In Windoze land, there is Vulsearch, a superb utility which even integrates Whitaker's Words, an excellent Latin vocabulary tool. But it's heavily graphical and thus beyond my ability to port. In any case, I wanted something firmly in the Unix tradition: do one thing well, without any unnecessary complication. A good, old-fashioned, command-line utility was what I needed.

There is kjv-bible; however, that has a couple of shortcomings as far as Catholics are concerned as well as in general, which are discussed more thoroughly in the FAQ. So I decided I needed to write my own.

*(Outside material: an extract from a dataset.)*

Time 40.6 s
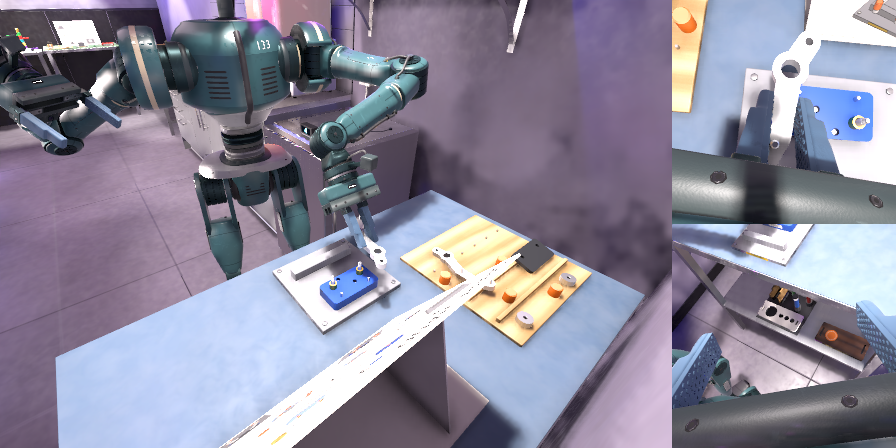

Originally, it was in C. Indeed, the program was mapped out in C. But I quickly found myself repeatedly reinventing the wheel. I decided to switch to a language that had built-in regular expressions and was designed around text processing, since that's what I was doing. I also wanted something that was nearly universal (on Linux and other *nixes) so that people wouldn't be forced to install a new programming language to make it work. Perl fit the bill in every respect. So I rewrote the skeleton in Perl. Good programmers assure me that you'll always have to rewrite a program at least once from the ground up; I guess this means I'll have to do it at least twice.

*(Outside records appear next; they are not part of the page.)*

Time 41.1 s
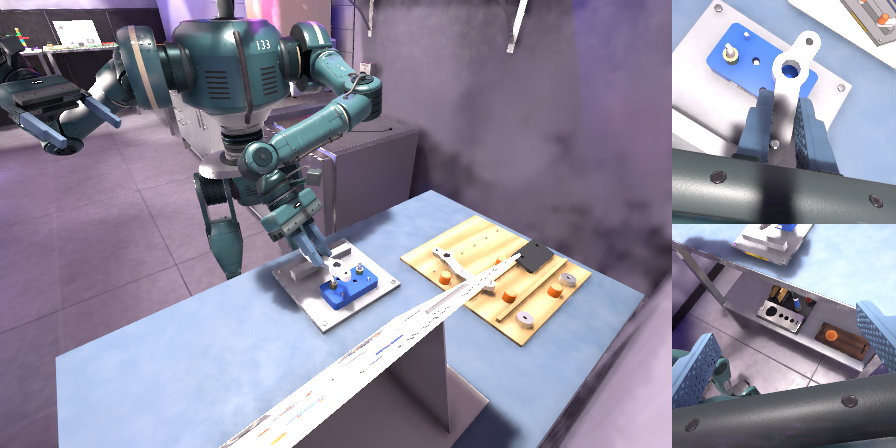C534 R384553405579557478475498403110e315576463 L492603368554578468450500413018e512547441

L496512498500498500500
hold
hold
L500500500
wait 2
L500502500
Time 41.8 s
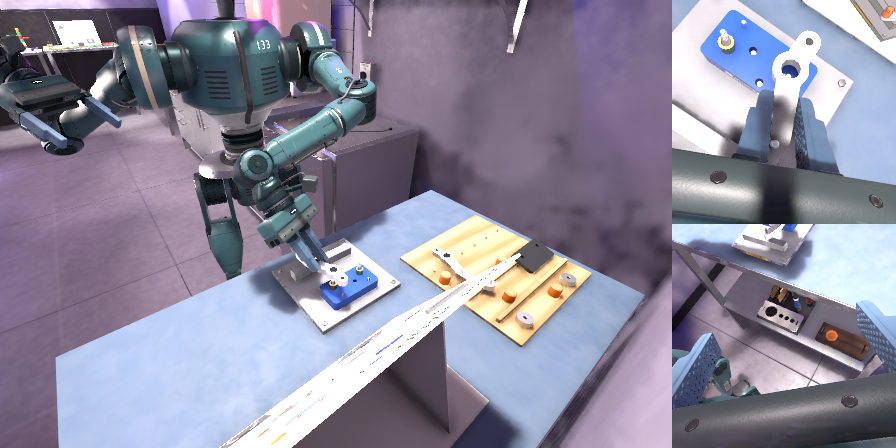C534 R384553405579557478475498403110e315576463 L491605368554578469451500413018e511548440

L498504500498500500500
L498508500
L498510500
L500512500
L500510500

It was a good choice; the program began falling together relatively easily after that. I was able to integrate all the major features that I wanted to see: getting; searching; some options on results; and most especially the ability to save results to the buffers, and if desired save the buffers permanently. Adding new languages is also trivial, should I ever find sufficiently open texts to format for the program.

Of course, I needed texts. Fortunately, the author of the Vulsearch program has done some fantastic work digitizing the Douay-Rheims and Clementine Vulgate, and has with remarkable generosity released those texts into the public domain. For more information about this superlative texts, please visit the Vulsearch website explaining the origin and quality of the texts.

There are still some kinks to work out, and a few new features I'd like to add (how about comparing two buffers to one another? writing the results to a third buffer?). Having a firm faith in the open source model, I decided that beta testing would be the best way to iron those out. Don't be fooled by the less-than-one version number, however; bibsearch is remarkably stable, and does precisely what it's supposed to do. The only thing really describable as a bug that I've found so far is the inability to write to or append to a buffer in the same query as one searches it. But I'll figure it out. Or one of you good beta testers will contribute.

In any case, I hope that bibsearch is an aide to you in your Scriptural reading and studies. May St. Jerome guide you in all your perusals of Holy Writ.